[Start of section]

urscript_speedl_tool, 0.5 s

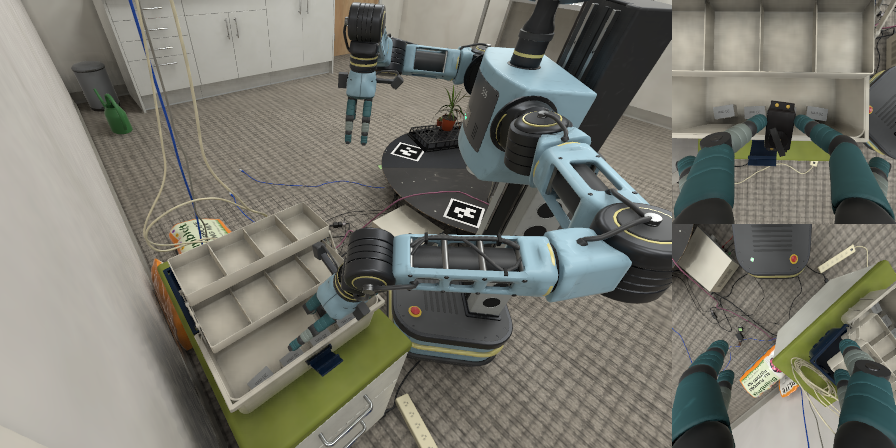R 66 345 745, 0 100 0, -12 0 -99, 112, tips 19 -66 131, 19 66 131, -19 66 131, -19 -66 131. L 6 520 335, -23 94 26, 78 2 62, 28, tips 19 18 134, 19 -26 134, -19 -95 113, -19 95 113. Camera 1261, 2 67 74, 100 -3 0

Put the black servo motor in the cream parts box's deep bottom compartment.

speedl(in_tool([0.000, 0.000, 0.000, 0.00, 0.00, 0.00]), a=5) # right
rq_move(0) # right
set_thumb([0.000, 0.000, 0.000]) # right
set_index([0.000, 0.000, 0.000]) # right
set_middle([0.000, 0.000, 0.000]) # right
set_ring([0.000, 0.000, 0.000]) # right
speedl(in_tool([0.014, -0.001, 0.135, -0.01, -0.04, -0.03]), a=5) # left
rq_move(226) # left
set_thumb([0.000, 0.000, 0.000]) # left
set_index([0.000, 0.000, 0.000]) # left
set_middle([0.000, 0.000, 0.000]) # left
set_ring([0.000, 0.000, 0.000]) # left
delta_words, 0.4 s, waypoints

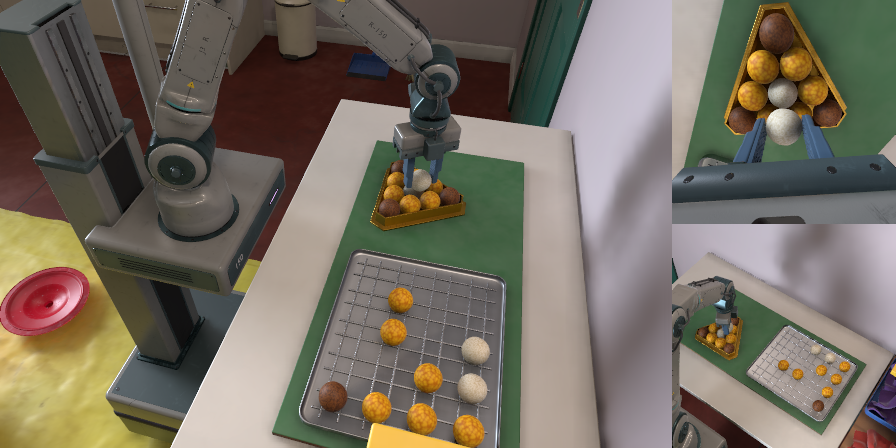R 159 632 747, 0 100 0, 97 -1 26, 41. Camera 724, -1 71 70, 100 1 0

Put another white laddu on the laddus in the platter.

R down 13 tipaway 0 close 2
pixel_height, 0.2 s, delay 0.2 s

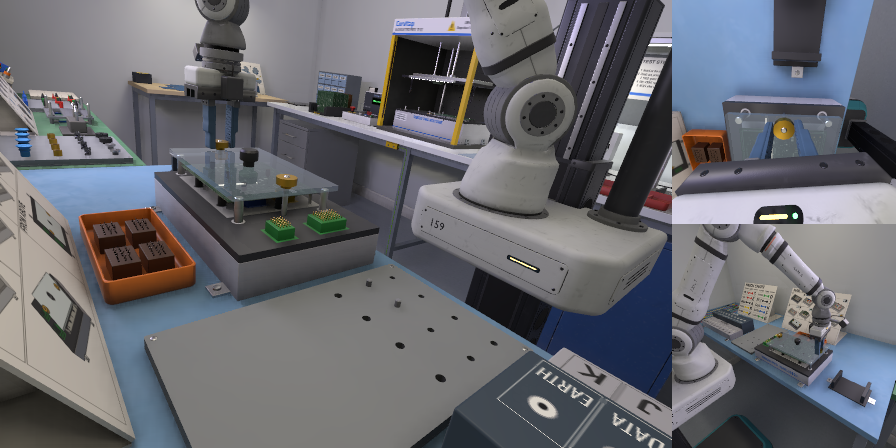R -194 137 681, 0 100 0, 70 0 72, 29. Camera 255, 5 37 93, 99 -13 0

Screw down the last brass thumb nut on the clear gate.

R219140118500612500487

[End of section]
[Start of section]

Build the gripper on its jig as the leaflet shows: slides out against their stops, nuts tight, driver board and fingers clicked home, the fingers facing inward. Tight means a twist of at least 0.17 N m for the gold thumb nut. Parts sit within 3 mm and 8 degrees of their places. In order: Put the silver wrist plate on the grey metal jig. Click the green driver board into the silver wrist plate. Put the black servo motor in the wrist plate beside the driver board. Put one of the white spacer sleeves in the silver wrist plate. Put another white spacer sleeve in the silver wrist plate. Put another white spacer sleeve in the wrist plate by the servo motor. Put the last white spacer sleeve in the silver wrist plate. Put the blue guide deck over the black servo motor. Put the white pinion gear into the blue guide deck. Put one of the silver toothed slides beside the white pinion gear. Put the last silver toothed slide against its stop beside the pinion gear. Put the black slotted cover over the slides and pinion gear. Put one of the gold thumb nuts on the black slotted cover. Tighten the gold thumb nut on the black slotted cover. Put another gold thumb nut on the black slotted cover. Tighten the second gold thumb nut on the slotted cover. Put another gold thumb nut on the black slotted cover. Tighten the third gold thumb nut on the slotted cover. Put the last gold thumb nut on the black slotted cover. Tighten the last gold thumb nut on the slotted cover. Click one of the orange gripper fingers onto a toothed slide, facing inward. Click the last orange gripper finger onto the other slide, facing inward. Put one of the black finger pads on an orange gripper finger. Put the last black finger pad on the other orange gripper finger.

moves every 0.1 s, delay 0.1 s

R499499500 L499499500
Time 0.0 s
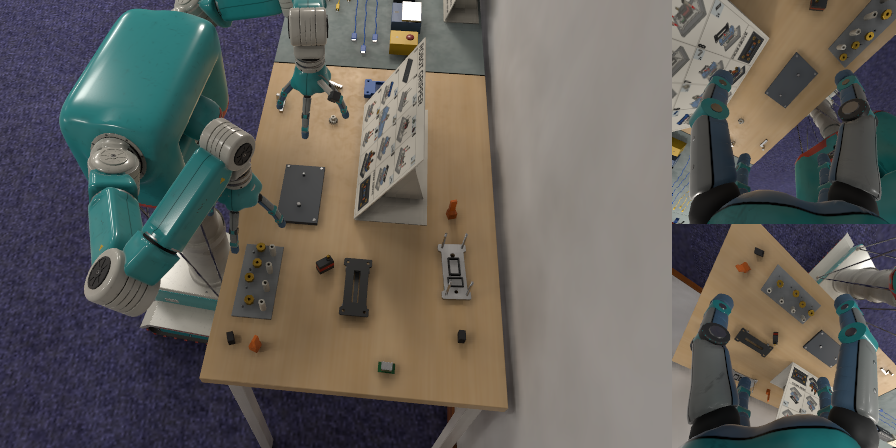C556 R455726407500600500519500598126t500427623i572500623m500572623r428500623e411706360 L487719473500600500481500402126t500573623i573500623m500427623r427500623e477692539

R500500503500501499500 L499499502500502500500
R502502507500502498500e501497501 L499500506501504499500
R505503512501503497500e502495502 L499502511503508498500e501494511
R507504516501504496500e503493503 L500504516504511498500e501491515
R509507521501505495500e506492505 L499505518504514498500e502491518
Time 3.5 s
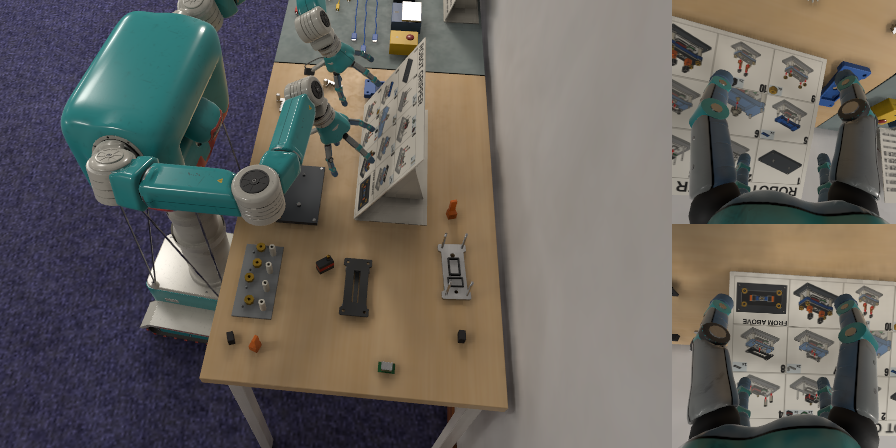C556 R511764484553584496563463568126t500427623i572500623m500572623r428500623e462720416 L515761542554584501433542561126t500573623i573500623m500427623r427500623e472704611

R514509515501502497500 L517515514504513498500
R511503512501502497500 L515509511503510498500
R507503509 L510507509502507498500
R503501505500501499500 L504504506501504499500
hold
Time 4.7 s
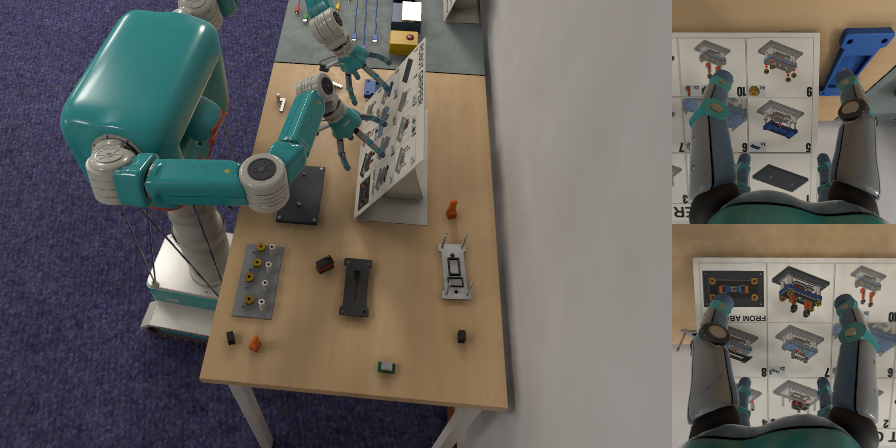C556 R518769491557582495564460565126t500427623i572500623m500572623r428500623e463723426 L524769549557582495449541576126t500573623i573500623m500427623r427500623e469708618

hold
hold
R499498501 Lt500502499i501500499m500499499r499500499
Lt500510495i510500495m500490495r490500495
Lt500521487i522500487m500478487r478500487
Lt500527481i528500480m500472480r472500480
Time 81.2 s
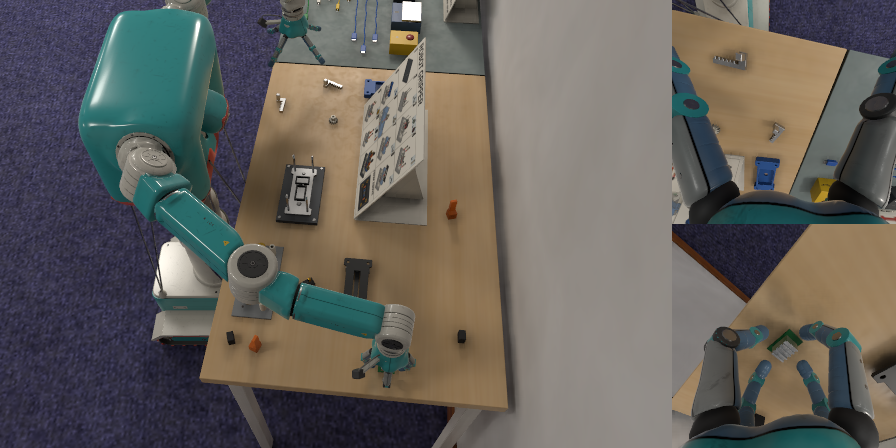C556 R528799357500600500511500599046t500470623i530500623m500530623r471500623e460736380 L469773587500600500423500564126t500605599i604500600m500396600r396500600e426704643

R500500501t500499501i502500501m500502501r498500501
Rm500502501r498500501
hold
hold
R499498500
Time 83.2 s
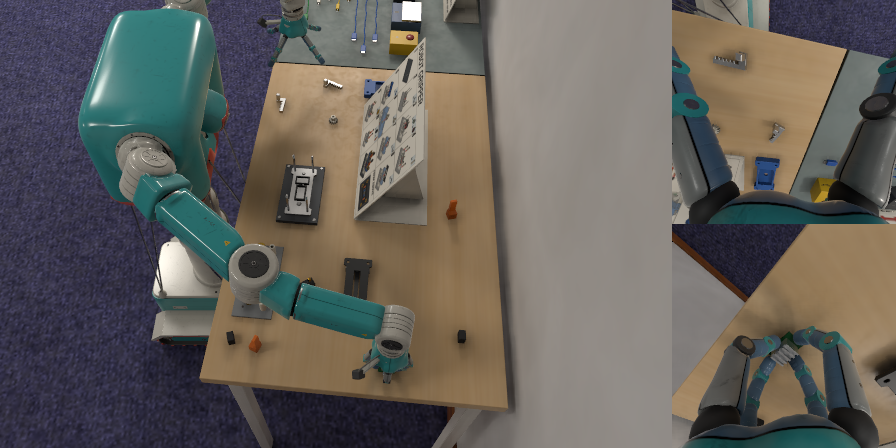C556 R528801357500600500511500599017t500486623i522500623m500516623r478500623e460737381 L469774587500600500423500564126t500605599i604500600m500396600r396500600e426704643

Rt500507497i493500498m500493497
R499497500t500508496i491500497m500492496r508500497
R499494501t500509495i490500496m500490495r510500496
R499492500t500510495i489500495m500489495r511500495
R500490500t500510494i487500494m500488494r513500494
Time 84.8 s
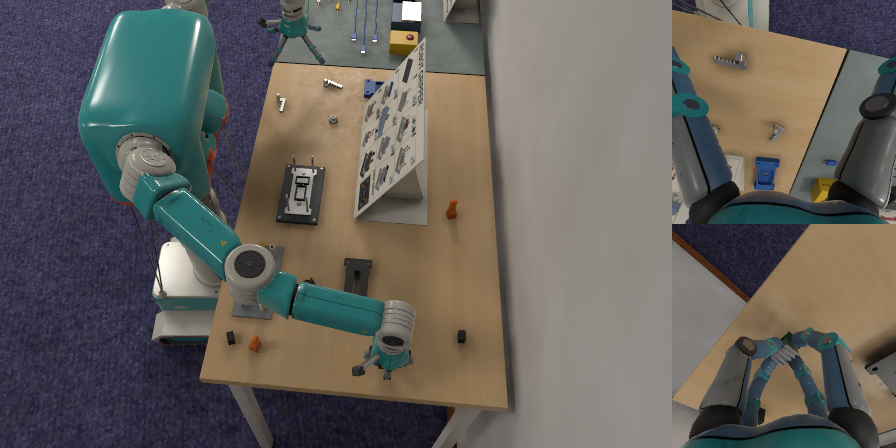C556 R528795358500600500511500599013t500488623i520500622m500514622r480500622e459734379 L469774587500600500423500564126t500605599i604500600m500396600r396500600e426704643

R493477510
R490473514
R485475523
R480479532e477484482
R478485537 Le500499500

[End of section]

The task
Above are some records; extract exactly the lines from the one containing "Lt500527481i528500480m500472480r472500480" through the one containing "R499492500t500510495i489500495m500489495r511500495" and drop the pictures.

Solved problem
Lt500527481i528500480m500472480r472500480
Time 81.2 s
C556 R528799357500600500511500599046t500470623i530500623m500530623r471500623e460736380 L469773587500600500423500564126t500605599i604500600m500396600r396500600e426704643

R500500501t500499501i502500501m500502501r498500501
Rm500502501r498500501
hold
hold
R499498500
Time 83.2 s
C556 R528801357500600500511500599017t500486623i522500623m500516623r478500623e460737381 L469774587500600500423500564126t500605599i604500600m500396600r396500600e426704643

Rt500507497i493500498m500493497
R499497500t500508496i491500497m500492496r508500497
R499494501t500509495i490500496m500490495r510500496
R499492500t500510495i489500495m500489495r511500495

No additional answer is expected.